6. Es ist auch unter dem Gesichtspunkt des Rechts auf ein faires Verfahren nicht geboten, eine Anwendung des § 244 Abs. 6 S. 4 StPO generell auszuschließen, wenn nach Fristablauf erneut in die Beweisaufnahme eingetreten wird. Den Verfahrensbeteiligten wird die Möglichkeit, Beweisanträge zu stellen, über die das Gericht befinden muss, nicht genommen. Beschränkt wird allein der Anspruch, über etwaige Ablehnungsgründe noch vor Abschluss der Beweisaufnahme in Kenntnis gesetzt zu werden. Vor dieser Begrenzung erhalten die Beteiligten angesichts der Fristsetzung Gelegenheit, in der Hauptverhandlung zu bescheidende Beweisanträge zu stellen. Machen sie hiervon nicht Gebrauch, liegt dies in ihrem Verantwortungsbereich.

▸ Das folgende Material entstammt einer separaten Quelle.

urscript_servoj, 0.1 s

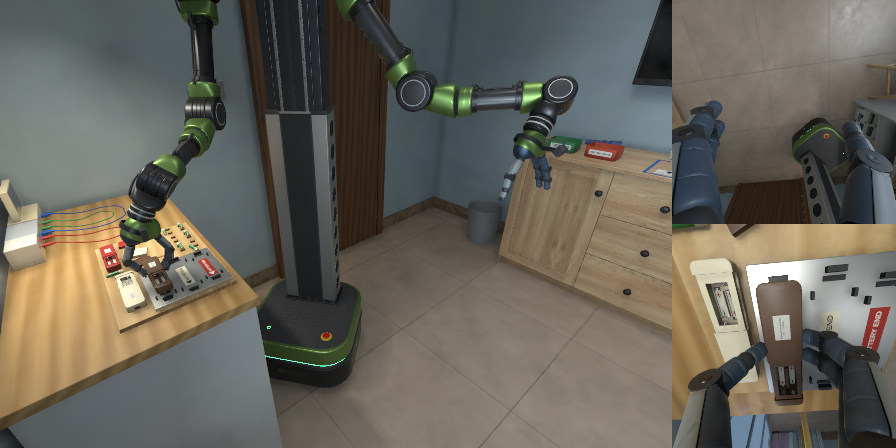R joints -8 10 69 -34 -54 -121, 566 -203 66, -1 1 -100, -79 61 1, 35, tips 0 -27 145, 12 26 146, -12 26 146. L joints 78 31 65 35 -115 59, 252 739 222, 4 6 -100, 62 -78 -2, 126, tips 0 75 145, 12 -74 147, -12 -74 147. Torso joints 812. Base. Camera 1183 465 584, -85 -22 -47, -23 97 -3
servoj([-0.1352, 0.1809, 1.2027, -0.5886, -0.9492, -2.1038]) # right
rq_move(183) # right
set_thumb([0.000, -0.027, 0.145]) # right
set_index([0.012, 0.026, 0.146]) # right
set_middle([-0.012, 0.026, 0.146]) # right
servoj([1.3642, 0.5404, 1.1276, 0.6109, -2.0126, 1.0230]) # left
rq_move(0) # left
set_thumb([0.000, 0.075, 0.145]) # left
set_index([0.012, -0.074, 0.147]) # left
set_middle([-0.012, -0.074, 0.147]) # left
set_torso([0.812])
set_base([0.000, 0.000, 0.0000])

Ergibt sich aus erneuten Beweiserhebungen das Bedürfnis weiterer Beweisanträge, ist gewährleistet, dass darüber wie sonst auch noch während der Hauptverhandlung befunden wird. (Bearbeiter)


Entscheidung

617. BGH StB 17/21 - Beschluss vom 21. April 2021 (OLG Stuttgart)

BGHR; Sofortige Beschwerde gegen die Ablehnung der Bestellung eines Pflichtverteidigers (erneuter inhaltsgleicher Antrag nur bei wesentlicher Änderung der tatsächlichen oder rechtlichen Verhältnisse).

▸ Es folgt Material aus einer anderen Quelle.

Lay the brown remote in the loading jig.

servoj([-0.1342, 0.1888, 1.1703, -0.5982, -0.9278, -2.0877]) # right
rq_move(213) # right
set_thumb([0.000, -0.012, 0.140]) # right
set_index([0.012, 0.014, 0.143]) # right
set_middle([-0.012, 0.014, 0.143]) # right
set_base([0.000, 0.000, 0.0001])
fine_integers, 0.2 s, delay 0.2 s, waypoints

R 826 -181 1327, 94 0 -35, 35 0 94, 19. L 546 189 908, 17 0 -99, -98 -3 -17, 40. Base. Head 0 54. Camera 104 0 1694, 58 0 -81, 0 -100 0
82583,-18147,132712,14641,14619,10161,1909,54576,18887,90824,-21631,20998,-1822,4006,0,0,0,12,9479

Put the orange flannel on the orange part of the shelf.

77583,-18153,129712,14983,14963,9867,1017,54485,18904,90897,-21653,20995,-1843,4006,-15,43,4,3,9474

§ 142 Abs. 7 S. 1 StPO; § 144 Abs. 1 StPO; § 304 Abs. 4 Satz 2 Hs. 2 Nr. 1 StPO

1. Ist ein Antrag des Angeklagten auf Bestellung eines zusätzlichen Pflichtverteidigers rechtskräftig abgelehnt worden, kann er einen neuerlichen inhaltsgleichen

Antrag und die sofortige Beschwerde gegen dessen Ablehnung grundsätzlich nicht erfolgreich auf Umstände stützen, die bereits Gegenstand der Erstentscheidung waren, sondern nur auf solche, die sich aufgrund einer wesentlichen Veränderung der tatsächlichen oder rechtlichen Verhältnisse ergeben haben. (BGHR)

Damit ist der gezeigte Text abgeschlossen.